A bill in the works for the upcoming session of the state Legislature aims to thwart methamphetamine makers by making legal drugs with certain ingredients available by prescription only.

The bill by Sen. Sheila Leslie, D-Reno, will require customers to have a prescription from a doctor to buy cold medicines that contain ephedrine, pseudoephedrine or phenylpropanolamine.

Medicines with those ingredients are sold only in limited quantities from behind the counter at pharmacies and require buyers to sign a registry because of a law approved during the 2007 legislative session.

Adding the prescription requirement, Leslie said, would reduce instances of "smurfing," the practice of buying as much product as the law allows at one pharmacy before moving on to another and using an assumed name to buy more.

"Smurfing and meth have become a No. 1 law enforcement problem in the West," Leslie said.

Restrictions Leslie wants to add are already in place in Oregon and Mississippi.

Officials in Oregon say the number of "meth instances" reported has fallen from 191 in 2005, the year before the restriction went into place, to 12 in 2009. Mississippi just approved the restriction in July.

"The proof is in the evidence, and I think the evidence is clear," said Neil Rombardo, the Carson City district attorney, who is working with Leslie on the bill. "Oregon and Mississippi have done it, and it has been very successful for them."
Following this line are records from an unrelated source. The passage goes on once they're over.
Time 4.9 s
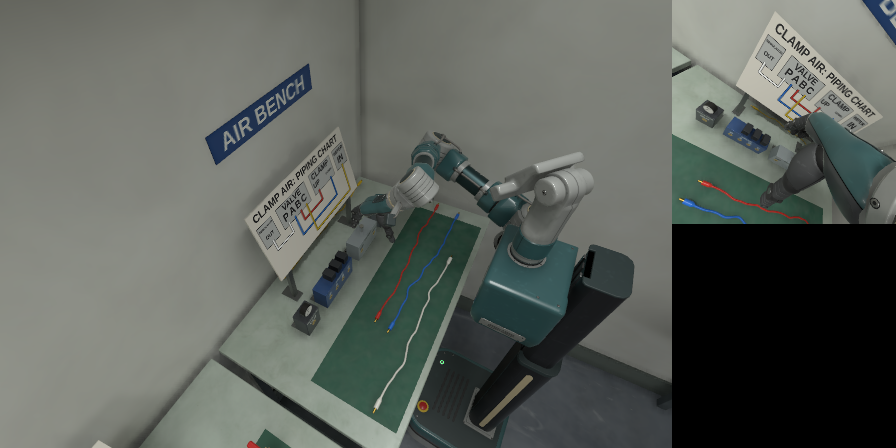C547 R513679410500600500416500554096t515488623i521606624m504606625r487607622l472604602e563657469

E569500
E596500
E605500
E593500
Rombardo and Leslie are scheduled to make a presentation on the subject at
10:30 a.m. today during a conference at the Golden Nugget.

In the meantime, they have been meeting with industry officials to tamp down skepticism and win support.

Larry Matheis, executive director of the Nevada State Medical Association, said the group views the proposal "very favorably" for now.

"Can this be done without becoming really a huge burden on patients and on the physicians' practices?" Matheis said. "I think it can."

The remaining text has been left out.